Once my plane reached ten thousand feet, the captain got on the intercom and announced that passengers could use computers. I checked on defense contractors first, as Haines had suggested, tried to match up companies with infected cities. I tried “weapons manufacturers,” “military suppliers,” “defense industry,” “military bases.” It was a flawed approach because any classified stuff wouldn’t be available on Google. But a flawed approach was the best I could do right now.

I found nothing. Maybe one of the other people on the team is having better luck.

Next I tried to link affected cities to a specific military branch; a base; Army, Navy, Air Force, Marines.

Nothing.

The flight attendant asked if I wanted a drink. I accepted a vodka. I typed in, “hot dog chili sauce,” to see what came up.

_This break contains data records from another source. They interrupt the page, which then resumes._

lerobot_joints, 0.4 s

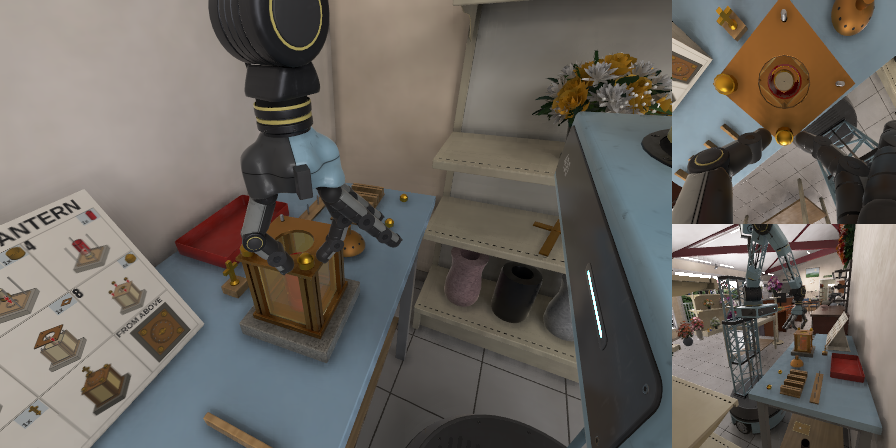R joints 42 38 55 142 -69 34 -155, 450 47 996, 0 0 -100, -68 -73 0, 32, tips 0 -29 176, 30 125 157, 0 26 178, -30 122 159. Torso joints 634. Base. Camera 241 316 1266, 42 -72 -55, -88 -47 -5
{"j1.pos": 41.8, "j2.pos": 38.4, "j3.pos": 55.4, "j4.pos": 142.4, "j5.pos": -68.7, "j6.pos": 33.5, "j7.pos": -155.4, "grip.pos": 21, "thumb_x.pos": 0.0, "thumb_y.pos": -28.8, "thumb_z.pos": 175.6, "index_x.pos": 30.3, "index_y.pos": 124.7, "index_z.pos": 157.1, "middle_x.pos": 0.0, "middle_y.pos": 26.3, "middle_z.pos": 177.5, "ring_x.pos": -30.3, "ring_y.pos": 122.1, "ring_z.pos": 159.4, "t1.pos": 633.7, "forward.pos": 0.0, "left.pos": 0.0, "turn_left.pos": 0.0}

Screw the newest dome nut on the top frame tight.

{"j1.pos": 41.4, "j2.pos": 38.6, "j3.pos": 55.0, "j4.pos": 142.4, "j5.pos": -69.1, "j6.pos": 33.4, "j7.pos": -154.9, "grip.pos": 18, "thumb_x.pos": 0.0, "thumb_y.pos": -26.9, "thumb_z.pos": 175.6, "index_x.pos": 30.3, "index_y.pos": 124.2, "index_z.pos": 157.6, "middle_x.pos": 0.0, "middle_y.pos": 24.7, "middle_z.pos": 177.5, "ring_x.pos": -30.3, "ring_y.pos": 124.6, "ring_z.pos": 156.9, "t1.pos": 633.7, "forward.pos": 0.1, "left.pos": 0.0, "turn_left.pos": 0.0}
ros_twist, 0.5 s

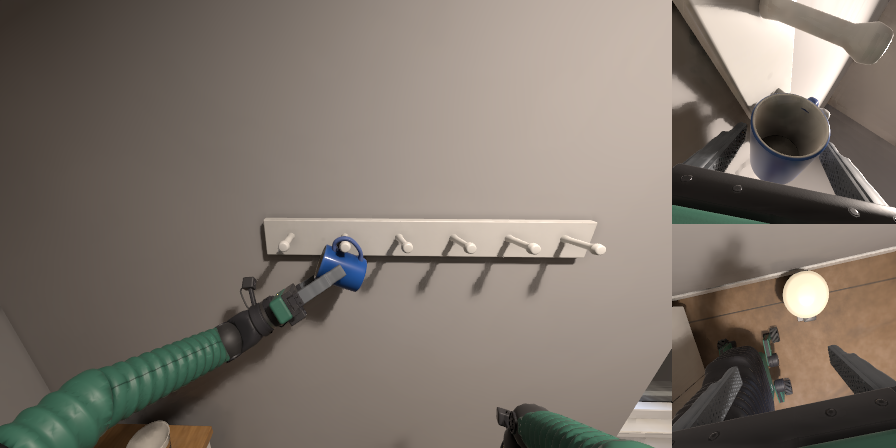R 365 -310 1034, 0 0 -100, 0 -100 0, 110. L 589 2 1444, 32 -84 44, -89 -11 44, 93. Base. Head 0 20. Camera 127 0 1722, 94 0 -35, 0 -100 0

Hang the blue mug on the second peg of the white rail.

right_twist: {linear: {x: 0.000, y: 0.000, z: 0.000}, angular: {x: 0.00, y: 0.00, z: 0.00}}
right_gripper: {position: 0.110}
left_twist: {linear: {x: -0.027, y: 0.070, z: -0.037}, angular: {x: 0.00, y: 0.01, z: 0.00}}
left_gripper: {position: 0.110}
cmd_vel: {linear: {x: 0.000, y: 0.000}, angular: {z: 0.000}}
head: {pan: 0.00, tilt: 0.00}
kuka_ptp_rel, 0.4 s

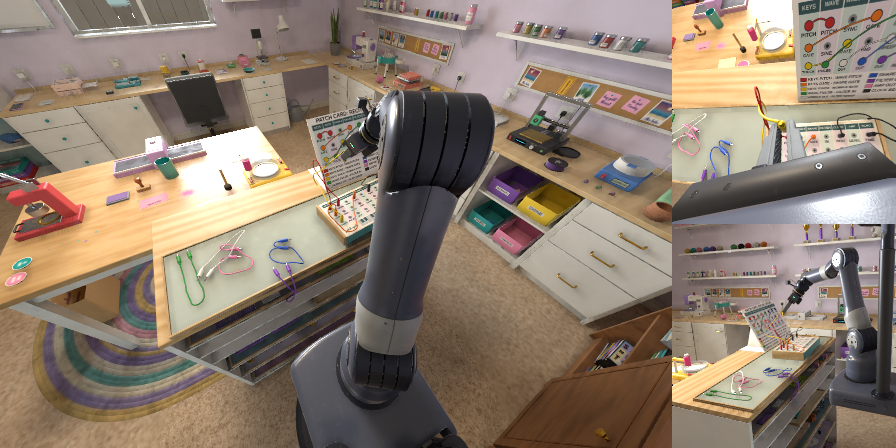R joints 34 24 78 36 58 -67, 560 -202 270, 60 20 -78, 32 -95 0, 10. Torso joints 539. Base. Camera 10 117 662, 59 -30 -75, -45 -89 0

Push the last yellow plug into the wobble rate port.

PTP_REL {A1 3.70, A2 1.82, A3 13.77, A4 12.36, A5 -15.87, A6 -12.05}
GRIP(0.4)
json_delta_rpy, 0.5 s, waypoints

Within seconds I was looking at a dozen brands of sauce, that came in jars, cans, even squeeze bottles. Up swam ads for sauce. And ratings in a national culinary magazine. Sauces had names like Uncle Ed’s and Terrific Value and Rochester’s Best. Sauce makers were spread across the country, from northern California to Texas, Wisconsin, New Jersey.

I tried to match a manufacturer to all the infected cities.

Nothing.

Well, good try, I thought.

I finished my drink, and the flight attendant was back with a lunch menu. I wasn’t hungry. Back at the keyboard, I dropped the city names and just called up chili makers, to read about them. Eddie had been right. Uncle Ed’s was a subsidiary of a larger Kansas City company called Great Foods International. Rochester’s Best had been bought, four years ago, by Fresh Unity Food and Beverage. Terrific Value, available in big-box stores, was owned by a French conglomerate based in Paris. Small companies had been consumed, so to speak, by bigger ones.